Thanks for the review.
Changes log:
v2.
pmu->flag should be per cpu (Stephane Eranian)
change definition of "const struct pmu" to "struct pmu" since it's not
read only now.
v1.
remove hw_perf_group_sched_in() based on Peter's idea.
---
arch/x86/kernel/cpu/perf_event.c | 183 ++++++++++++++------------------------
include/linux/perf_event.h | 16 +++-
kernel/perf_event.c | 55 ++++++------
3 files changed, 106 insertions(+), 148 deletions(-)
diff --git a/arch/x86/kernel/cpu/perf_event.c b/arch/x86/kernel/cpu/perf_event.c
index 626154a..1113fd5 100644
--- a/arch/x86/kernel/cpu/perf_event.c
+++ b/arch/x86/kernel/cpu/perf_event.c
@@ -598,7 +598,7 @@ static void x86_pmu_enable_all(int added)
}
}
-static const struct pmu pmu;
+static struct pmu pmu;
static inline int is_x86_event(struct perf_event *event)
{
@@ -935,6 +935,7 @@ static int x86_pmu_enable(struct perf_event *event)
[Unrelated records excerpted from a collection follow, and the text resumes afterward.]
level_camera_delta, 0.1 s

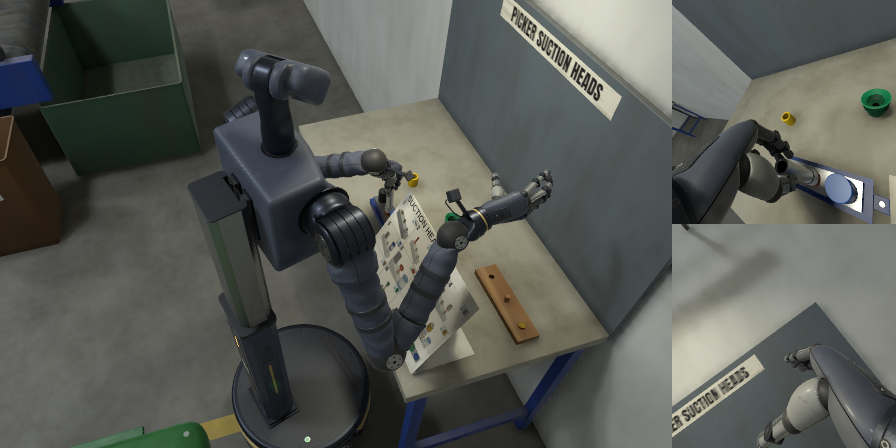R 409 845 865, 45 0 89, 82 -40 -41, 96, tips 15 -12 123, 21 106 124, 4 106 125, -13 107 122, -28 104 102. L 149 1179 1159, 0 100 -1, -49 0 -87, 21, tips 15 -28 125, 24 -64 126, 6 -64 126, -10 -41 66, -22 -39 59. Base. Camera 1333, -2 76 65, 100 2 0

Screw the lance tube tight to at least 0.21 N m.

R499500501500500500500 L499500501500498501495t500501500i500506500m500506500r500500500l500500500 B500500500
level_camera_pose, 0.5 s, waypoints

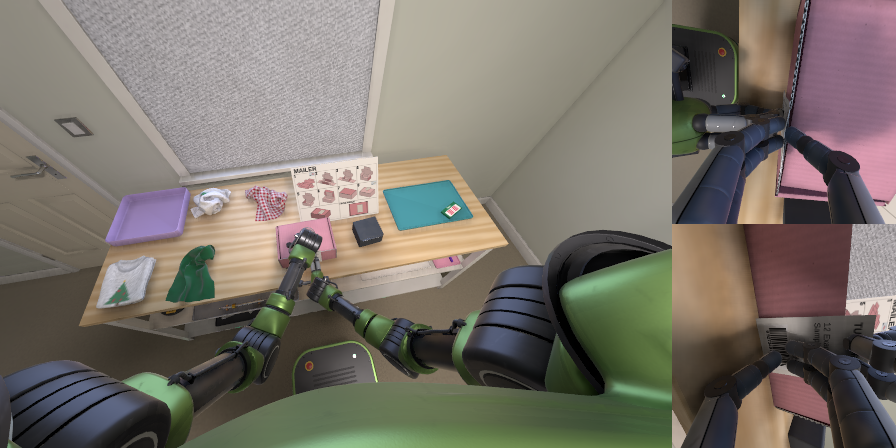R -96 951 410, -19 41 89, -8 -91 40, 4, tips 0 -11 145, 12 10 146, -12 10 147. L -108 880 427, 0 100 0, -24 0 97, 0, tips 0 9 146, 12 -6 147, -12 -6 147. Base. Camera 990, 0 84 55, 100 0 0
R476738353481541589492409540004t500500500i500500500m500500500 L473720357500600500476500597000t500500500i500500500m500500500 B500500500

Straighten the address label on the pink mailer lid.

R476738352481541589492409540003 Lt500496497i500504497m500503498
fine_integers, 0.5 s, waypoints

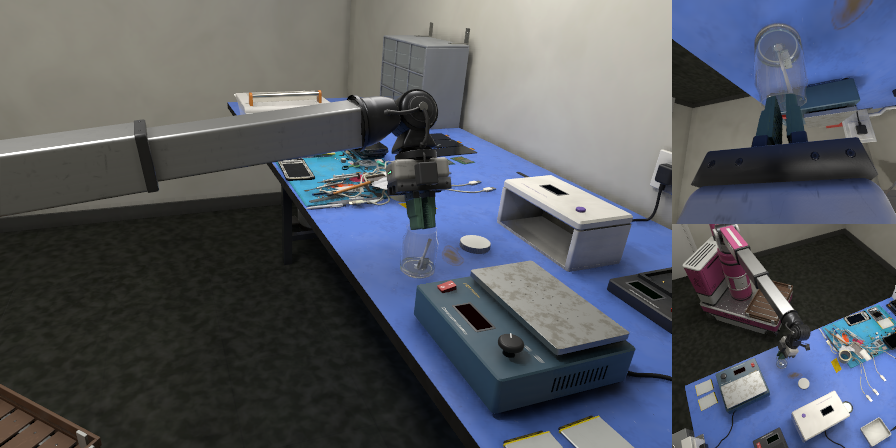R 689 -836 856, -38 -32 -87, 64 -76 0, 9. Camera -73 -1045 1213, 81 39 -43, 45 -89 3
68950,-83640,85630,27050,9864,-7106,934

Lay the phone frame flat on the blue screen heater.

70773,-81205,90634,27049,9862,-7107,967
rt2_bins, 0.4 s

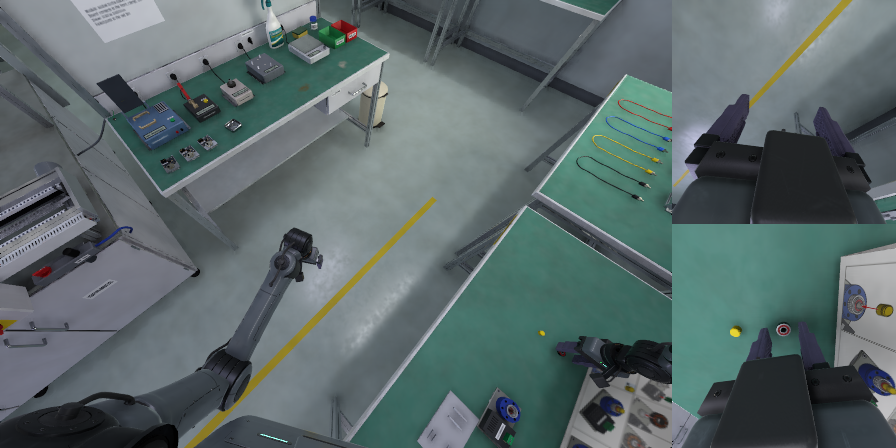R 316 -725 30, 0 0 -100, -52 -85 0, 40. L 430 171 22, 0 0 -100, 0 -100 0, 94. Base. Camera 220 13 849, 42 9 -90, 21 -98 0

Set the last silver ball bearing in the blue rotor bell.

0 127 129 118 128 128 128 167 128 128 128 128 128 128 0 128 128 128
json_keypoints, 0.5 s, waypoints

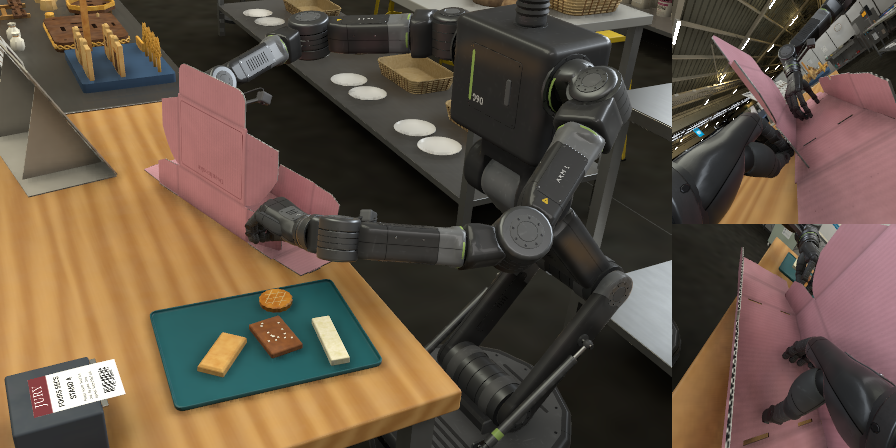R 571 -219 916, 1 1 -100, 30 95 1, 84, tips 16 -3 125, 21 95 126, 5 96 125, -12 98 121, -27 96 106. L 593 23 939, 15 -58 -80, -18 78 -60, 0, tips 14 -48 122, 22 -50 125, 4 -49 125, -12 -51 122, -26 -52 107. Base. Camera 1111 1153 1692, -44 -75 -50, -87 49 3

struct cpu_hw_events *cpuc = &__get_cpu_var(cpu_hw_events);
struct hw_perf_event *hwc;
int assign[X86_PMC_IDX_MAX];
+ u8 *flag;
int n, n0, ret;
hwc = &event->hw;
@@ -944,6 +945,10 @@ static int x86_pmu_enable(struct perf_event *event)
if (n < 0)
return n;
+ flag = perf_pmu_flag((struct pmu *)event->pmu);
+ if (!(*flag & PERF_EVENT_TRAN_STARTED))
+ goto out;
+
ret = x86_pmu.schedule_events(cpuc, n, assign);
if (ret)
return ret;
@@ -953,6 +958,7 @@ static int x86_pmu_enable(struct perf_event *event)
*/
memcpy(cpuc->assign, assign, n*sizeof(int));
+out:
cpuc->n_events = n;
cpuc->n_added += n - n0;
@@ -1210,119 +1216,6 @@ x86_get_event_constraints(struct cpu_hw_events *cpuc, struct perf_event *event)
return &unconstrained;
}
-static int x86_event_sched_in(struct perf_event *event,
- struct perf_cpu_context *cpuctx)
-{
- int ret = 0;
-
- event->state = PERF_EVENT_STATE_ACTIVE;
- event->oncpu = smp_processor_id();
- event->tstamp_running += event->ctx->time - event->tstamp_stopped;
-
- if (!is_x86_event(event))
- ret = event->pmu->enable(event);
-
- if (!ret && !is_software_event(event))
- cpuctx->active_oncpu++;
-
- if (!ret && event->attr.exclusive)
- cpuctx->exclusive = 1;
-
- return ret;
-}
-
-static void x86_event_sched_out(struct perf_event *event,
- struct perf_cpu_context *cpuctx)
-{
- event->state = PERF_EVENT_STATE_INACTIVE;
- event->oncpu = -1;
-
- if (!is_x86_event(event))
- event->pmu->disable(event);
-
- event->tstamp_running -= event->ctx->time - event->tstamp_stopped;
-
- if (!is_software_event(event))
- cpuctx->active_oncpu--;
-
- if (event->attr.exclusive || !cpuctx->active_oncpu)
- cpuctx->exclusive = 0;
-}
-
-/*
- * Called to enable a whole group of events.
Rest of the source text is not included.